By Carmen Hooker Odom
A baby whose birth is planned is more likely to have a good life, but close to half of all North Carolina pregnancies are unplanned.
That number is even higher for low-income women, with three out of five births unplanned.
Reducing that number is the goal of a Medicaid family-planning waiver that will go into effect October 1.
All women and men ages 19 to 55 with incomes at or below 185 percent of the federal poverty level, or $1,979 a month for a family of two, will be eligible to receive free family-planning services through this program.
This waiver is the result of a partnership that includes nonprofits, local health departments and private providers that work to improve children’s health, the medical community and government, which manages the Medicaid program.

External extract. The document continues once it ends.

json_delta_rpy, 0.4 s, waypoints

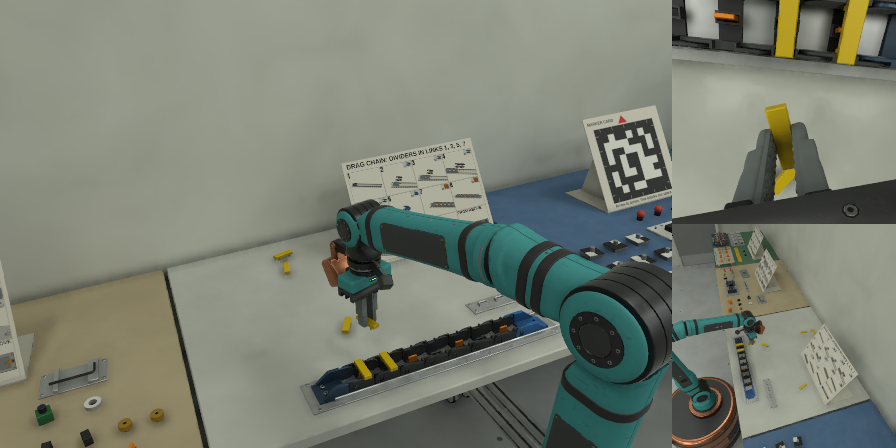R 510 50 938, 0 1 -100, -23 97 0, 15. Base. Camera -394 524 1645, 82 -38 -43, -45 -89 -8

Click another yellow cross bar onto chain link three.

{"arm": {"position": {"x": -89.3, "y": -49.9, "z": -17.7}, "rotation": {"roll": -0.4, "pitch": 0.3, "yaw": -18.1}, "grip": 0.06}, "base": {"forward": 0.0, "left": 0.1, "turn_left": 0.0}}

The General Assembly saw the worth of this proposal, approving it in its 2000 session. Other states, including several of our neighbors, already have such programs.
The idea behind this waiver is that if a low-income woman is able to get family-planning services, fewer pregnant woman and their children will need Medicaid services.
Planning for a birth will also result in healthier outcomes.
For instance, a woman who intends to get pregnant can make sure she is getting adequate folic acid to prevent spinal cord defects.
The number of premature and low-birth-weight babies will be reduced. And moms who space their births more carefully will also be healthier.
This program is a win-win for all involved. The ultimate result will be healthier North Carolina families.
The waiver builds on other efforts that we have undertaken to improve the health of low-income North Carolinians.
For instance, the Baby Love program has helped to dramatically reduce infant mortality among Medicaid recipients from 14.9 per 1,000 live births in 1987 to 8.6 in 2000.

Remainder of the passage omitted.